Open Meshwa428 opened 7 months ago

Meshwa428 commented 7 months ago

This is the error that i am getting after running this command

!python build_regression_data.py --model_id stabilityai/sdxl-turbo

Error:

2024-04-24 05:41:02.837908: E external/local_xla/xla/stream_executor/cuda/cuda_dnn.cc:9261] Unable to register cuDNN factory: Attempting to register factory for plugin cuDNN when one has already been registered
2024-04-24 05:41:02.837966: E external/local_xla/xla/stream_executor/cuda/cuda_fft.cc:607] Unable to register cuFFT factory: Attempting to register factory for plugin cuFFT when one has already been registered
2024-04-24 05:41:02.839433: E external/local_xla/xla/stream_executor/cuda/cuda_blas.cc:1515] Unable to register cuBLAS factory: Attempting to register factory for plugin cuBLAS when one has already been registered
2024-04-24 05:41:03.930974: W tensorflow/compiler/tf2tensorrt/utils/py_utils.cc:38] TF-TRT Warning: Could not find TensorRT
Using GPUs:  [0]
Traceback (most recent call last):
  File "/content/OpenDMD/build_regression_data.py", line 163, in <module>
    main()
  File "/content/OpenDMD/build_regression_data.py", line 114, in main
    device_id=device_id,
UnboundLocalError: local variable 'device_id' referenced before assignment
Superviro commented 6 months ago

@Meshwa428 Hi have you solved it yet? I'm facing the same problem. I tried to move kwargs = dict(...) inside of the iteration below but it throws out a new error: RuntimeError: device >= 0 && device < num_gpus INTERNAL ASSERT FAILED at "../aten/src/ATen/cuda/CUDAContext.cpp":50, please report a bug to PyTorch. device=, num_gpus=

Meshwa428 commented 6 months ago

hello @Superviro, you can use this code, i also did the same thing you did but with some minor changes like adding an if block.

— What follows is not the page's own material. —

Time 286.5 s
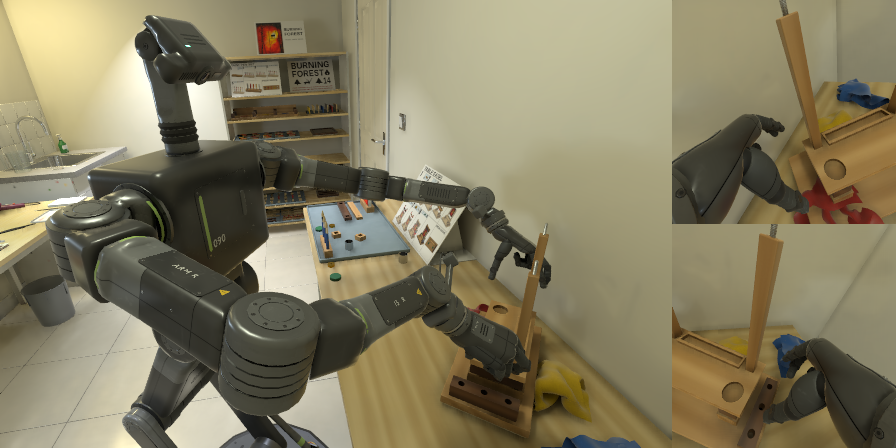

can you please tell me that on which platform/GPU provider are you using to train DMD cause i am trying to find a cheap and best solution to train my own DMD with the data generated using SDXL (creating a distill version of SDXL using the DMD method)

import argparse
import multiprocessing as mp
import os
import time
import signal
import json
import random

import torch
from diffusers import AutoPipelineForText2Image, DEISMultistepScheduler, AutoPipelineForImage2Image

def get_input_ids(pipeline, prompt):
    input_ids = pipeline.tokenizer(
        prompt, return_tensors="pt", truncation=False
    ).input_ids.to("cuda")
    shape_max_length = input_ids.shape[-1]

    return input_ids, shape_max_length

def embed_prompts(pipeline, prompt):
    input_ids, shape_max_length = get_input_ids(
        pipeline=pipeline, prompt=prompt
    )

    max_length = pipeline.tokenizer.model_max_length

    concat_embeds = []

    for i in range(0, input_ids.shape[-1], max_length):
        concat_embeds.append(pipeline.text_encoder(
            input_ids[:, i: i + max_length])[0])

    prompt_embeds = torch.cat(concat_embeds, dim=1)

    return prompt_embeds

def run(device_id, job_id, worker_id, n_gpu, n_worker, caption_path, model_id, save_dir, size=None):
    global_id = device_id * n_worker + worker_id
    n_job = n_gpu * n_worker
    signal.signal(signal.SIGINT, signal.SIG_IGN)

    os.environ["CUDA_VISIBLE_DEVICES"] = str(device_id)
    print(f"[{job_id}] Using device: {device_id} global_id {global_id}")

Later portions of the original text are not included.